В этот момент в дверь постучали.

Марк вскочил на ноги, повернулся спиной к огню — высокий, сухощавый, длинноногий, неширокий в плечах, но, чувствовалось, жилистый, по-мужски крепкий… Одет он был в черный свитер с воротником, закрывающим шею, и немного выцветшие, тоже черные, брюки. Дверь распахнулась — четыре фигуры появились в коридоре, все в мокрых плащах, с откинутыми капюшонами. Элизабет обтерла руками мокрое лицо, пригладила волосы и отошла в сторону; за ней, плечом к плечу, не скрывая тревоги, настороженно стояли Клу и Хаген — оба в светлых рабочих комбинезонах; за ними в высоких сапогах, полусогнувшись, ковылял невысокий, ростом с двенадцатилетнего мальчугана, король Эйкен.

Клу вскрикнула: «Папа!» — и через порог бросилась к распахнувшему объятия отцу.

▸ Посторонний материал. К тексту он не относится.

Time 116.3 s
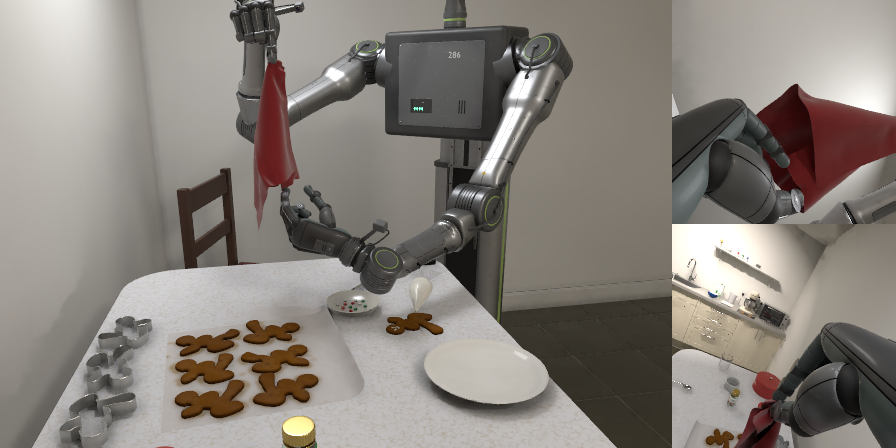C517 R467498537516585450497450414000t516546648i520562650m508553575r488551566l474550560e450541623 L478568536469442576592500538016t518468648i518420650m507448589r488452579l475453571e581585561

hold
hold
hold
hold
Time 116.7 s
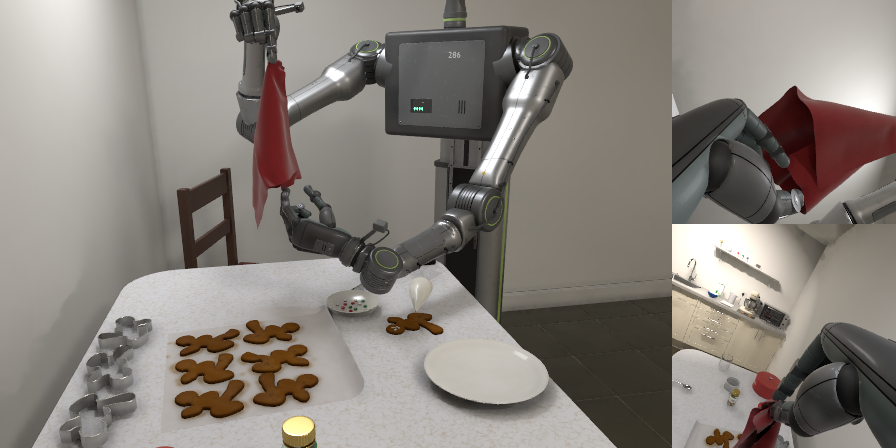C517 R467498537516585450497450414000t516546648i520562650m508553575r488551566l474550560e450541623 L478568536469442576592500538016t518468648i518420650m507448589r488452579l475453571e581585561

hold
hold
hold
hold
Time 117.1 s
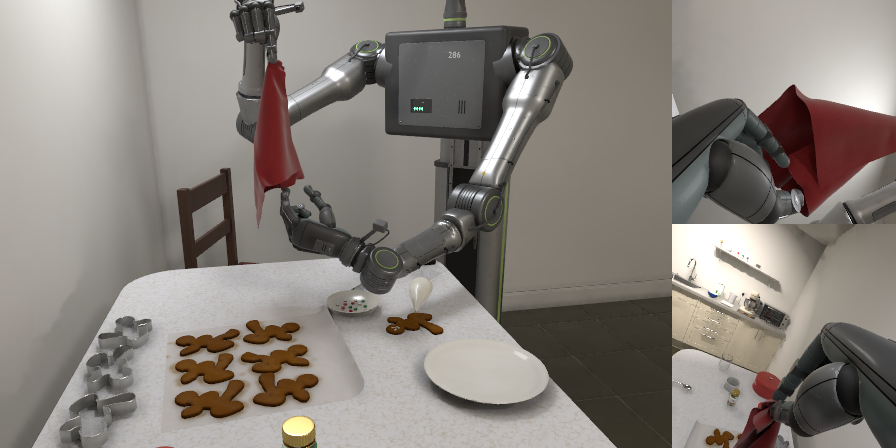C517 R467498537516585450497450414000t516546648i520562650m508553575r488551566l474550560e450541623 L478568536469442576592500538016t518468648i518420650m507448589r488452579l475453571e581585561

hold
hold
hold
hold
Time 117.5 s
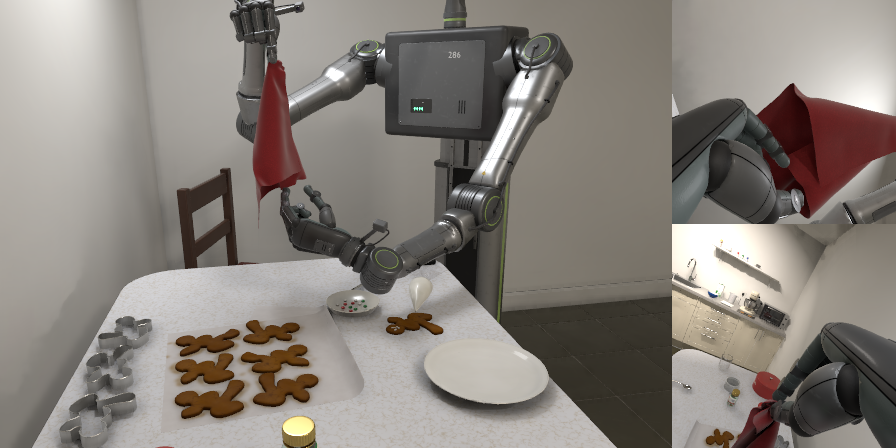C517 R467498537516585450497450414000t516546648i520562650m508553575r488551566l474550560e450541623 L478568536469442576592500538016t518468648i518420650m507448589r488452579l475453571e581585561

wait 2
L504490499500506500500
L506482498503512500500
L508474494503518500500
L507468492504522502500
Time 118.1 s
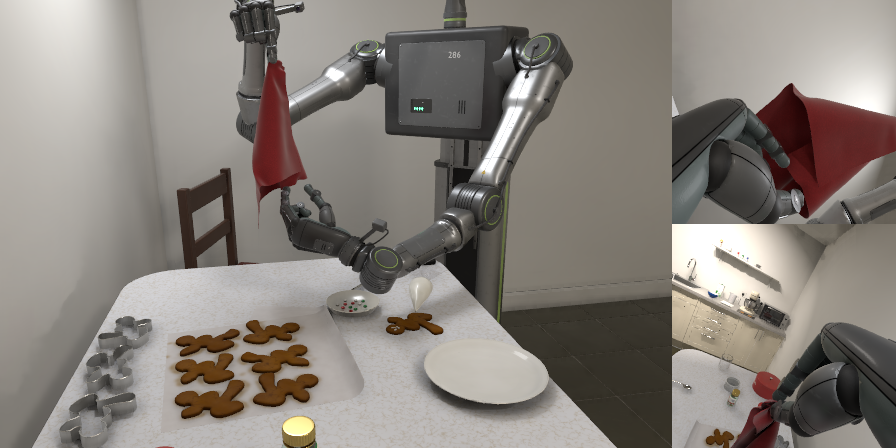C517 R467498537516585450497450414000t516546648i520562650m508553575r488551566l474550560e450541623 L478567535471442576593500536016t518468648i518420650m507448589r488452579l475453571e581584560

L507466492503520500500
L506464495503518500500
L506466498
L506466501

Их сознания ласково коснулись друг друга, дочь поцеловала Марка в щеку. Тот прижал ее ярко-рыжую голову к своей груди. Клу всхлипнула… Затем она еще раз взглянула на отца — с нескрываемым обожанием и радостью, потом отошла в сторону и принялась ждать Хагена.

Молодой человек стоял метрах в четырех от отца, бок о бок с Эйкеном Драмом. Он словно не заметил бурных чувств, проявленных отцом и сестрой, — сознание свое заблокировал напрочь, даже щелки не оставил. Так и стоял — руки в перчатках уперты в бока…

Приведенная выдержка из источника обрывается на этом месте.